In the late morning of May 1, 1808, after a few days of intense seismic activity (that produced approximately eight tremors per hour), a fissural eruption occurred in the foothills of Manadas. Its eruption, which also affected other districts, was followed by gaseous emanations and lava flows that caused several deaths and destruction in the parish of Urzelina.

The events of the eruptions were reconstructed from various descriptions after the event, the most significant coming from Father João Ignácio da Silveira, parish priest of Santo Amaro. From these accounts, he wrote of a "great cloud of fire" that grew above the parish of Urzelina which was followed by abundant ash showers:

On the early morning of Good Pastor Sunday, the first day of the month of May of the present year 1808, the earth shook so frequently, that we counted about eight tremors per hour, and of these there was one near sunrise so big, that it woke the population from their beds. On the same day, with part of the people in the Church supplicating themselves to Our Lord God, there was another earthquake that caused the assembled people to flee the Church, from 11 to 12 of the same day there were other earthquakes, and closely a sound so loud...and quickly we saw arise a great cloud of smoke over the tallest mountain of the parish of Urzelina, on the peak of António José de Sequeira, and in front of the Church of São Matheus, whose plan is central to the parish and was the most pleasing on the island, and for that reason it is visited by many good and bad people of all the islands, and in a short time it covered the highest sky made an arc over the parish of Manadas and of Urzelina...

From the mouth of that volcano existed roars so great and trembling without interval that it invited the inhabitants of this island to Judgment.

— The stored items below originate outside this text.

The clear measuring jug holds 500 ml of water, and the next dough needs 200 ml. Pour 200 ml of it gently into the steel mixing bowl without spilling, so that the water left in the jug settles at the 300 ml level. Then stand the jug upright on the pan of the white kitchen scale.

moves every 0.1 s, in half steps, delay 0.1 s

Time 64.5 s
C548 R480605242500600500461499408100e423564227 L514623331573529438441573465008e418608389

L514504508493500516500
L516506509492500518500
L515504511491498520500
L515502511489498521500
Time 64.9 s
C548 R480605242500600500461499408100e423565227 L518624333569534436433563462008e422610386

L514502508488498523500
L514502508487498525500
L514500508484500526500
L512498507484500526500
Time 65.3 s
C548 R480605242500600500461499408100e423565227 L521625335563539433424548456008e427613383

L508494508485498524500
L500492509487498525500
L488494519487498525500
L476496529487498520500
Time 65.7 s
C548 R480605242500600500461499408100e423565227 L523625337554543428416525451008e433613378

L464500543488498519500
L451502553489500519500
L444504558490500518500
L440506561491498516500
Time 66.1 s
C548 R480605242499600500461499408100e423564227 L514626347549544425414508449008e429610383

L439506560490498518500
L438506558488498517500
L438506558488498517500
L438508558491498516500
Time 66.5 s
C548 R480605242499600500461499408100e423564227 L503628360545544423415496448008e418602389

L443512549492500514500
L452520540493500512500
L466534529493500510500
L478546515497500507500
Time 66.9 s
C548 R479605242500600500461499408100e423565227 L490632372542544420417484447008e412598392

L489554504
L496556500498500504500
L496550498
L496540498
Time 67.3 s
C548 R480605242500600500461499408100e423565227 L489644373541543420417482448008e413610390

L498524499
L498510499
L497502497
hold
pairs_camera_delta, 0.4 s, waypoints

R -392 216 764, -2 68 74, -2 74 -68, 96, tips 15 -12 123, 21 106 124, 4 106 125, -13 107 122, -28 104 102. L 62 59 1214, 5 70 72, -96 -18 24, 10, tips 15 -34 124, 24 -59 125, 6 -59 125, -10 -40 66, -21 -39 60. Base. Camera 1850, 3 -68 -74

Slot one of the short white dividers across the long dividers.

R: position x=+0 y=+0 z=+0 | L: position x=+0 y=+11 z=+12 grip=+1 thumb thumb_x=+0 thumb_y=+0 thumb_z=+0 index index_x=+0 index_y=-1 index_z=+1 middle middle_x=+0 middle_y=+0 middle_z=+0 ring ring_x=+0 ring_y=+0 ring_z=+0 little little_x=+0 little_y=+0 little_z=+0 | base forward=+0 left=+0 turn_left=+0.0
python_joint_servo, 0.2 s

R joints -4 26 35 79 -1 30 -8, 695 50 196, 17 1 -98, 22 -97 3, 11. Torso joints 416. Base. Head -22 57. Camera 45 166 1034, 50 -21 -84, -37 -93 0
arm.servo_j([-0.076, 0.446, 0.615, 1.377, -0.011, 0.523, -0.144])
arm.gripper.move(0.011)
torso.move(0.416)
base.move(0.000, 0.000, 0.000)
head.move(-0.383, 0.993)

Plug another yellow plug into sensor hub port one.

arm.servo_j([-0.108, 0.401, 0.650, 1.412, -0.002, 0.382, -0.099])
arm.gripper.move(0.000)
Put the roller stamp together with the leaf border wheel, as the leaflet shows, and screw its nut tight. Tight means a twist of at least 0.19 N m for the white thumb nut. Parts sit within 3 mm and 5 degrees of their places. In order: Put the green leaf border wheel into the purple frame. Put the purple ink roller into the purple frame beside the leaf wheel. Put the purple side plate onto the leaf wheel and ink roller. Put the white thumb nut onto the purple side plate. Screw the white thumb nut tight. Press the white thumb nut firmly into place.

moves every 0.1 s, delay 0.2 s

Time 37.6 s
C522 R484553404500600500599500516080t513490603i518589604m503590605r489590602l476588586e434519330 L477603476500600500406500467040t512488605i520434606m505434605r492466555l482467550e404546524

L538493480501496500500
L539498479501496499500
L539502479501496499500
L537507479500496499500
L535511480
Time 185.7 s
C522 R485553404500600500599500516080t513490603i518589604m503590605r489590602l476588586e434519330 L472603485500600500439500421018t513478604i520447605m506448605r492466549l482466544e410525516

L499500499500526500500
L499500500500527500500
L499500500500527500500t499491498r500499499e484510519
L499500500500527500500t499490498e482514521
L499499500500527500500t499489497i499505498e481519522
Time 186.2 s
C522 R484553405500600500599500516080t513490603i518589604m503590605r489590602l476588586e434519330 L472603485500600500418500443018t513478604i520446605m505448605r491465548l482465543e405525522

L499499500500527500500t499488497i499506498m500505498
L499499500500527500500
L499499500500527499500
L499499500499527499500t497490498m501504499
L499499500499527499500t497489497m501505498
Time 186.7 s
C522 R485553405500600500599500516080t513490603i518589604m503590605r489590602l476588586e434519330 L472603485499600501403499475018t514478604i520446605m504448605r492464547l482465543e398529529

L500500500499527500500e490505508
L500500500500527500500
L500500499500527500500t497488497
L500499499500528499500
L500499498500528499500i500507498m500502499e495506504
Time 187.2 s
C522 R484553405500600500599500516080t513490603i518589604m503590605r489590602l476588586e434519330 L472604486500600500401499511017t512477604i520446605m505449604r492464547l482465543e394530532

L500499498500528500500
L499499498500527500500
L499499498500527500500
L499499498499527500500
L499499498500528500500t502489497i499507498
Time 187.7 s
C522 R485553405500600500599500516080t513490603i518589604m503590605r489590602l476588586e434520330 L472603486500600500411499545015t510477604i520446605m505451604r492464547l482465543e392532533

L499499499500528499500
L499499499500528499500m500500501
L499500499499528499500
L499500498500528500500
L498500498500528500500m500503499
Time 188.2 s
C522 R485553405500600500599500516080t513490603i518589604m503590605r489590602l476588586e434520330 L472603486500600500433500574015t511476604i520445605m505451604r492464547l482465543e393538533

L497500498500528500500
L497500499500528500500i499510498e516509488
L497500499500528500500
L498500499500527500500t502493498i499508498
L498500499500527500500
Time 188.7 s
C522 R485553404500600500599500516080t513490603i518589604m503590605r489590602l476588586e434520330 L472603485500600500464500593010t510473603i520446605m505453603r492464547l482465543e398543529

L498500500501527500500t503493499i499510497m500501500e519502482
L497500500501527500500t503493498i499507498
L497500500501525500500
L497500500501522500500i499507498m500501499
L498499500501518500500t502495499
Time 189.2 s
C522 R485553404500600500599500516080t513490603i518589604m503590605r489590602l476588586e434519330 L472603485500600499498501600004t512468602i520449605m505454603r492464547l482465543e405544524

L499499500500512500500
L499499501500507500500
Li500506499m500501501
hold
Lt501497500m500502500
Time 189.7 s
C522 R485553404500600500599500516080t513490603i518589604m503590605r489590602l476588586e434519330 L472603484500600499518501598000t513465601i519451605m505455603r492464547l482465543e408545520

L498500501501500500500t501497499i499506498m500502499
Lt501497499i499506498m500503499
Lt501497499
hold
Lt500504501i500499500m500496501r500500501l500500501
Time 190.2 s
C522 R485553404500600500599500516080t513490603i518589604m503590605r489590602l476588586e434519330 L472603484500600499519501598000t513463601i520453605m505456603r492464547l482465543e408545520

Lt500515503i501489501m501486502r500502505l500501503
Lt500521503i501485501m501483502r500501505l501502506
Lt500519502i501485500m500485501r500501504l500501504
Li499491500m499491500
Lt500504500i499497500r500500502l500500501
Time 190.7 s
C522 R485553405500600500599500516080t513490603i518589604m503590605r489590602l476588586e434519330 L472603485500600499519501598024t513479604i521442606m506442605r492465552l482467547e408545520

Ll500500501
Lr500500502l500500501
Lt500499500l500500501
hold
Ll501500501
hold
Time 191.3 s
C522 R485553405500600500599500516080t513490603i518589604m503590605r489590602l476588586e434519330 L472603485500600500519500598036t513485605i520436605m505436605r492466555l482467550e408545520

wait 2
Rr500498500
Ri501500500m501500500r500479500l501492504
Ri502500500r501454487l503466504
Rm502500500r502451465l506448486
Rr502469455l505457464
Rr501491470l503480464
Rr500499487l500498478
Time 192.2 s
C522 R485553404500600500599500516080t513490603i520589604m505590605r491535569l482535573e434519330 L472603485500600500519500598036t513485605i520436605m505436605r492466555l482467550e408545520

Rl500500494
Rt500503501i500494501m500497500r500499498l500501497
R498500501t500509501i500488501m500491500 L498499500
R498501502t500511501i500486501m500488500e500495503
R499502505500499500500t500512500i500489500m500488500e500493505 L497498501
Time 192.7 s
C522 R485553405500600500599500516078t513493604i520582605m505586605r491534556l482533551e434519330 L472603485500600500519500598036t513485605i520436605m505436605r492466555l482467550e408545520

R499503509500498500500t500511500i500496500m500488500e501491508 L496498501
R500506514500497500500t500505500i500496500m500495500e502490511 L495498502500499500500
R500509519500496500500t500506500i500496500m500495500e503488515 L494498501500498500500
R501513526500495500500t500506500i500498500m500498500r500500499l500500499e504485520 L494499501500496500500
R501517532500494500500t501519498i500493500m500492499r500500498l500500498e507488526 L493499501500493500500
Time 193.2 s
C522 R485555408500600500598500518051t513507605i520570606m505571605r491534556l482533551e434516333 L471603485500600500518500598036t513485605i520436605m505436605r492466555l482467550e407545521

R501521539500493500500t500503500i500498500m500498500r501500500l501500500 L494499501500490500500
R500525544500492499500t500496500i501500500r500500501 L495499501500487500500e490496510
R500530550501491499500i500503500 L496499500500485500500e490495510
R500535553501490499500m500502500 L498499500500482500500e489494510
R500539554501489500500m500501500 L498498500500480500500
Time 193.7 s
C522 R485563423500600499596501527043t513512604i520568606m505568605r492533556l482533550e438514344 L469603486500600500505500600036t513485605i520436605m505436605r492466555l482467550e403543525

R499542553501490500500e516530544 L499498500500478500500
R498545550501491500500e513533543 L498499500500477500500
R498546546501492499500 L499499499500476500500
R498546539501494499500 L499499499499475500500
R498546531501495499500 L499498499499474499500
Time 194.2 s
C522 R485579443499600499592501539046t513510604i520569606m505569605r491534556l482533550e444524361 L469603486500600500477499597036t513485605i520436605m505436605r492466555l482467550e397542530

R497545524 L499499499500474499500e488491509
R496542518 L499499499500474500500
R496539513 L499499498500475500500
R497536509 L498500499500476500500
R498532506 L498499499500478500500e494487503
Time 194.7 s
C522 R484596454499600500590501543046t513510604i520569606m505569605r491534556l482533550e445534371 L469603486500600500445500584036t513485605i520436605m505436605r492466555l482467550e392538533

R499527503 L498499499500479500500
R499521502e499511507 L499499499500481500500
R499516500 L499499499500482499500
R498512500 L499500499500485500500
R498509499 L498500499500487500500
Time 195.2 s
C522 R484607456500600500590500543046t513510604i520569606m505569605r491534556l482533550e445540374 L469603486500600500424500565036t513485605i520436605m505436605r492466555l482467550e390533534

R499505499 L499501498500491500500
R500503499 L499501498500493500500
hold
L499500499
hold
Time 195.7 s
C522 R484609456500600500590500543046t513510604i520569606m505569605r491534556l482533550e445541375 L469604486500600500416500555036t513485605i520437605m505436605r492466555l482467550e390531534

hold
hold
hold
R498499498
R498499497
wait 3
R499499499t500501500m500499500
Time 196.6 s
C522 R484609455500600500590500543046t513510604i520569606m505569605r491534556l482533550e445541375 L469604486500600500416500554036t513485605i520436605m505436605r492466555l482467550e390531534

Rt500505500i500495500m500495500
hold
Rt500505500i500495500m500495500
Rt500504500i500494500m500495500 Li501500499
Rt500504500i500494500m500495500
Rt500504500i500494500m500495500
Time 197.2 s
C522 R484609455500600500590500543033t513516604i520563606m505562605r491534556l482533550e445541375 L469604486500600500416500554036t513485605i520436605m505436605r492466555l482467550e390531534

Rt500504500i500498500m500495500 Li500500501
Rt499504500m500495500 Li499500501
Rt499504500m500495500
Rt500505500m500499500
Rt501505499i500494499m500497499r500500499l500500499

The people ran to suplicate themselves to God, quickly the people of the parish of Urzelina were afraid and abandoned their vicar the Reverend José António de Barcellos in the sacristy of his church, and in the same day it rained so much sand that the homes in the headlands were covered with sand and the fields there remained with [a thickness] of 7 palms [height], and the vineyards of the Castelletes until the chapel of Santa Rita, in the parish of Manadas, remained fixed and the homes almost collapsed with the weight, immediately escaping tongues of fire from the center that reached the heavens, throwing ignite rocks to 8 palms, to a distance of four leagues, others of 16 palms or less, rose to the same height and fell in dense showers.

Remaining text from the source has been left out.